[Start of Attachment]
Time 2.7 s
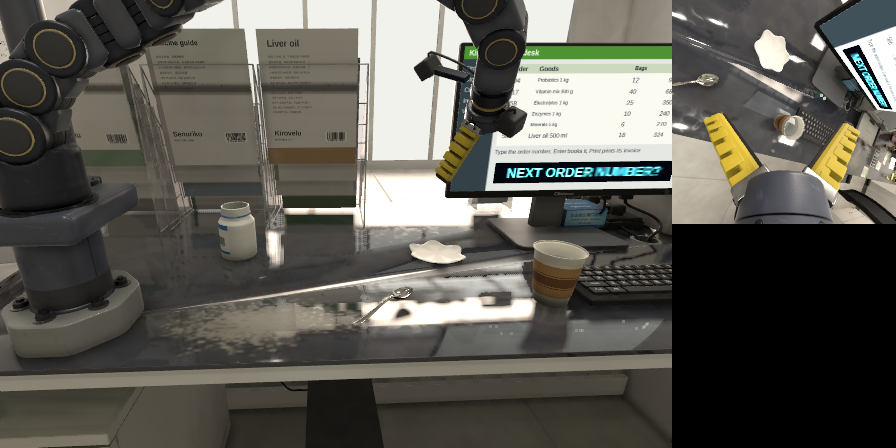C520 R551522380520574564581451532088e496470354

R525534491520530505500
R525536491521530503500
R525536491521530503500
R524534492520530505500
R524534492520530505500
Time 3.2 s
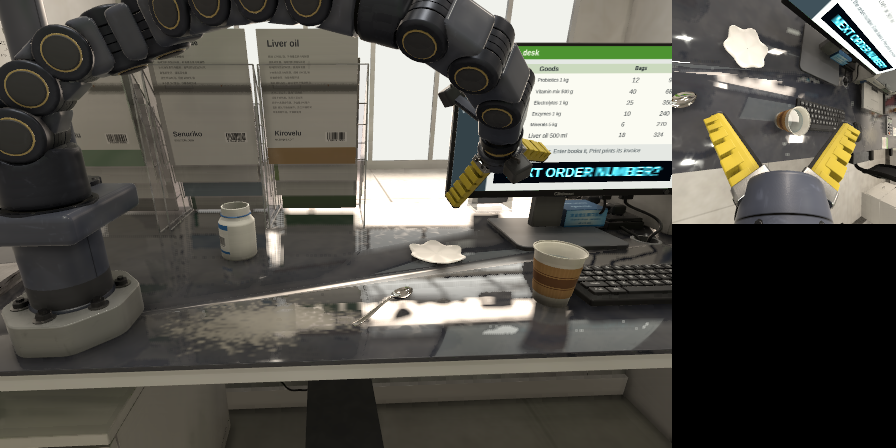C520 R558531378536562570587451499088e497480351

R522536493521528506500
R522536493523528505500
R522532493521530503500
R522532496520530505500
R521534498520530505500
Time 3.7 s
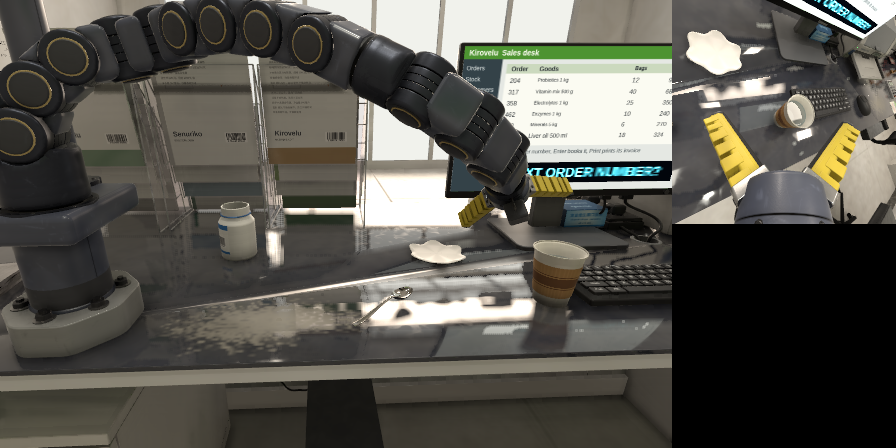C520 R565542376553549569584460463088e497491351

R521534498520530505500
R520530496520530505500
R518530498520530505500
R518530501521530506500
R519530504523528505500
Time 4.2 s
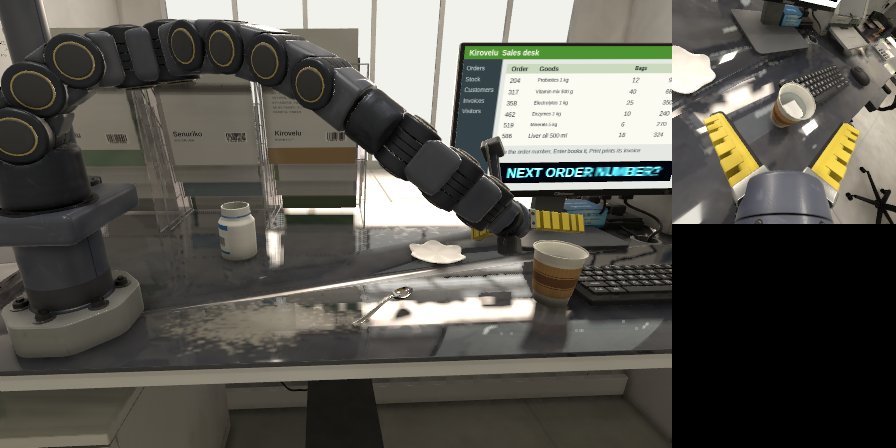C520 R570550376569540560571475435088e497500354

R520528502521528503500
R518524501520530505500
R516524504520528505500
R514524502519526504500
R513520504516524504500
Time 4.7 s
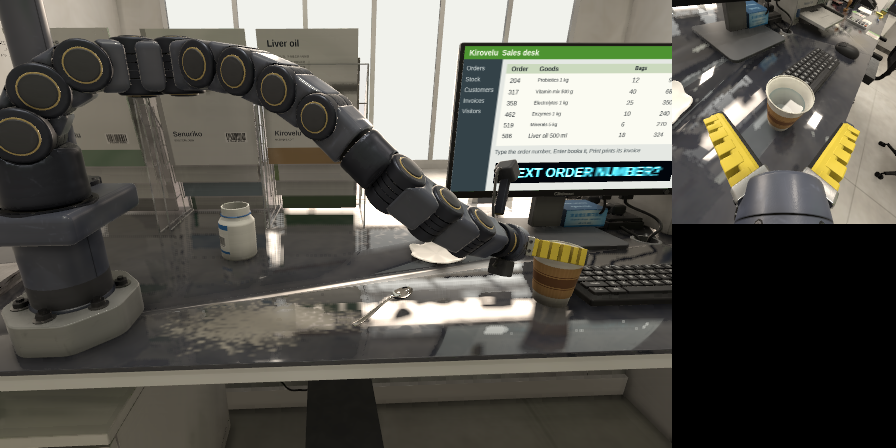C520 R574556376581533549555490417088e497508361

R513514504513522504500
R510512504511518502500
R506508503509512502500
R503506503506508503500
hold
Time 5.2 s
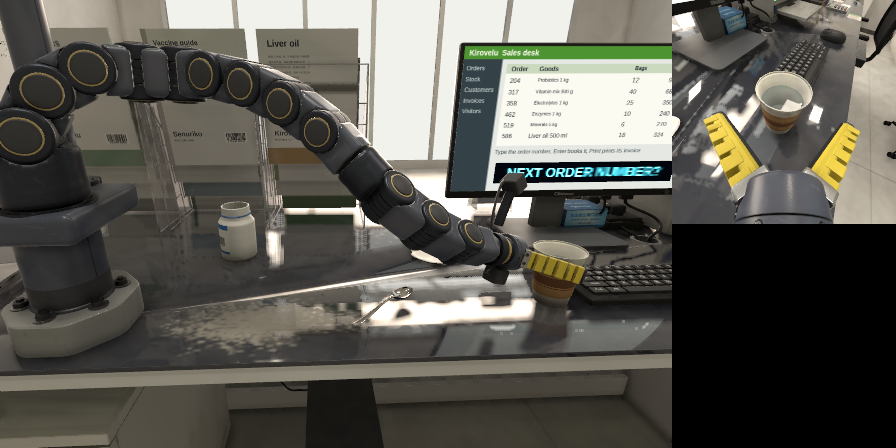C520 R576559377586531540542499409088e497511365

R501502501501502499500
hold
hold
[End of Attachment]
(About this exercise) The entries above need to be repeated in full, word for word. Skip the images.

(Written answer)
Time 2.7 s
C520 R551522380520574564581451532088e496470354

R525534491520530505500
R525536491521530503500
R525536491521530503500
R524534492520530505500
R524534492520530505500
Time 3.2 s
C520 R558531378536562570587451499088e497480351

R522536493521528506500
R522536493523528505500
R522532493521530503500
R522532496520530505500
R521534498520530505500
Time 3.7 s
C520 R565542376553549569584460463088e497491351

R521534498520530505500
R520530496520530505500
R518530498520530505500
R518530501521530506500
R519530504523528505500
Time 4.2 s
C520 R570550376569540560571475435088e497500354

R520528502521528503500
R518524501520530505500
R516524504520528505500
R514524502519526504500
R513520504516524504500
Time 4.7 s
C520 R574556376581533549555490417088e497508361

R513514504513522504500
R510512504511518502500
R506508503509512502500
R503506503506508503500
hold
Time 5.2 s
C520 R576559377586531540542499409088e497511365

R501502501501502499500
hold
hold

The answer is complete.